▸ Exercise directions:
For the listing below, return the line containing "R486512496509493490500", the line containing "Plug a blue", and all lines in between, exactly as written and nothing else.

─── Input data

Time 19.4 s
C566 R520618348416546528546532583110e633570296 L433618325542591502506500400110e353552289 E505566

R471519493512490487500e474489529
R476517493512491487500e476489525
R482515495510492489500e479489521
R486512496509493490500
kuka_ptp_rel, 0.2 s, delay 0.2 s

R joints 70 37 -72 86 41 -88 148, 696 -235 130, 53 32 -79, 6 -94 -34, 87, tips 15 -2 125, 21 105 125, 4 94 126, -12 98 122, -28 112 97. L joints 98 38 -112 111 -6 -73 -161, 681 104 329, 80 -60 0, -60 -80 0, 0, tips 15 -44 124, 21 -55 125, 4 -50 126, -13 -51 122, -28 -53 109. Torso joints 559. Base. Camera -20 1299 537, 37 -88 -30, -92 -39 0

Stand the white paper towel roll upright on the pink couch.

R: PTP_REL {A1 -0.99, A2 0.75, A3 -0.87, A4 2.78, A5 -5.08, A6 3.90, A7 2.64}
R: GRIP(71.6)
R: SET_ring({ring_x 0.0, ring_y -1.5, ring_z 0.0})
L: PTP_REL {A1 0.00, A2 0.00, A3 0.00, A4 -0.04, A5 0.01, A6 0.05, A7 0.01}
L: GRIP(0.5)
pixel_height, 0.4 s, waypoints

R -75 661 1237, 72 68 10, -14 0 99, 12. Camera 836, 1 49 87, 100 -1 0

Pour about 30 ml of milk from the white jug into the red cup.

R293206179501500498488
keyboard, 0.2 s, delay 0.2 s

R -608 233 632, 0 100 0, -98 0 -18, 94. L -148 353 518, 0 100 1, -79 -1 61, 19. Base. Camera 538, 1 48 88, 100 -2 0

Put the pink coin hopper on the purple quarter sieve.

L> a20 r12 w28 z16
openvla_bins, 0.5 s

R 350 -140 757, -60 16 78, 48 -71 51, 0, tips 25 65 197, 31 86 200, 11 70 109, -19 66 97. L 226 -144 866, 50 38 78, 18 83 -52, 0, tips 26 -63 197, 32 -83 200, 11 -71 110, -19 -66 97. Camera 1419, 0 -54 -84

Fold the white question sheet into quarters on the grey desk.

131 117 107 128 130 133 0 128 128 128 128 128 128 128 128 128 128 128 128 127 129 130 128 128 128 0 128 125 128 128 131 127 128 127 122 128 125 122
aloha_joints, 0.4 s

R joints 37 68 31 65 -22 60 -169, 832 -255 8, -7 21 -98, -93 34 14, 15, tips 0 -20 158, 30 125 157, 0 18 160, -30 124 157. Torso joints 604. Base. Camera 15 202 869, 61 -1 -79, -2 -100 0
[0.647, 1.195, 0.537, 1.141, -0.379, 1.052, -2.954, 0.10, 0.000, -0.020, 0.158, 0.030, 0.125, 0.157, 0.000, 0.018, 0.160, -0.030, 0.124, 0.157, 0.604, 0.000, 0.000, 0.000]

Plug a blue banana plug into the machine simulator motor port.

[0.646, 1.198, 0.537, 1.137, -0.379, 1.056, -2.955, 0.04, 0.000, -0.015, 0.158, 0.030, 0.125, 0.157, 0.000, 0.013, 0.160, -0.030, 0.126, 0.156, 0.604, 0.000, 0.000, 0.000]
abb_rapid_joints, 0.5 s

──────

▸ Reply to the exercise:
R486512496509493490500
kuka_ptp_rel, 0.2 s, delay 0.2 s

R joints 70 37 -72 86 41 -88 148, 696 -235 130, 53 32 -79, 6 -94 -34, 87, tips 15 -2 125, 21 105 125, 4 94 126, -12 98 122, -28 112 97. L joints 98 38 -112 111 -6 -73 -161, 681 104 329, 80 -60 0, -60 -80 0, 0, tips 15 -44 124, 21 -55 125, 4 -50 126, -13 -51 122, -28 -53 109. Torso joints 559. Base. Camera -20 1299 537, 37 -88 -30, -92 -39 0

Stand the white paper towel roll upright on the pink couch.

R: PTP_REL {A1 -0.99, A2 0.75, A3 -0.87, A4 2.78, A5 -5.08, A6 3.90, A7 2.64}
R: GRIP(71.6)
R: SET_ring({ring_x 0.0, ring_y -1.5, ring_z 0.0})
L: PTP_REL {A1 0.00, A2 0.00, A3 0.00, A4 -0.04, A5 0.01, A6 0.05, A7 0.01}
L: GRIP(0.5)
pixel_height, 0.4 s, waypoints

R -75 661 1237, 72 68 10, -14 0 99, 12. Camera 836, 1 49 87, 100 -1 0

Pour about 30 ml of milk from the white jug into the red cup.

R293206179501500498488
keyboard, 0.2 s, delay 0.2 s

R -608 233 632, 0 100 0, -98 0 -18, 94. L -148 353 518, 0 100 1, -79 -1 61, 19. Base. Camera 538, 1 48 88, 100 -2 0

Put the pink coin hopper on the purple quarter sieve.

L> a20 r12 w28 z16
openvla_bins, 0.5 s

R 350 -140 757, -60 16 78, 48 -71 51, 0, tips 25 65 197, 31 86 200, 11 70 109, -19 66 97. L 226 -144 866, 50 38 78, 18 83 -52, 0, tips 26 -63 197, 32 -83 200, 11 -71 110, -19 -66 97. Camera 1419, 0 -54 -84

Fold the white question sheet into quarters on the grey desk.

131 117 107 128 130 133 0 128 128 128 128 128 128 128 128 128 128 128 128 127 129 130 128 128 128 0 128 125 128 128 131 127 128 127 122 128 125 122
aloha_joints, 0.4 s

R joints 37 68 31 65 -22 60 -169, 832 -255 8, -7 21 -98, -93 34 14, 15, tips 0 -20 158, 30 125 157, 0 18 160, -30 124 157. Torso joints 604. Base. Camera 15 202 869, 61 -1 -79, -2 -100 0
[0.647, 1.195, 0.537, 1.141, -0.379, 1.052, -2.954, 0.10, 0.000, -0.020, 0.158, 0.030, 0.125, 0.157, 0.000, 0.018, 0.160, -0.030, 0.124, 0.157, 0.604, 0.000, 0.000, 0.000]

Plug a blue banana plug into the machine simulator motor port.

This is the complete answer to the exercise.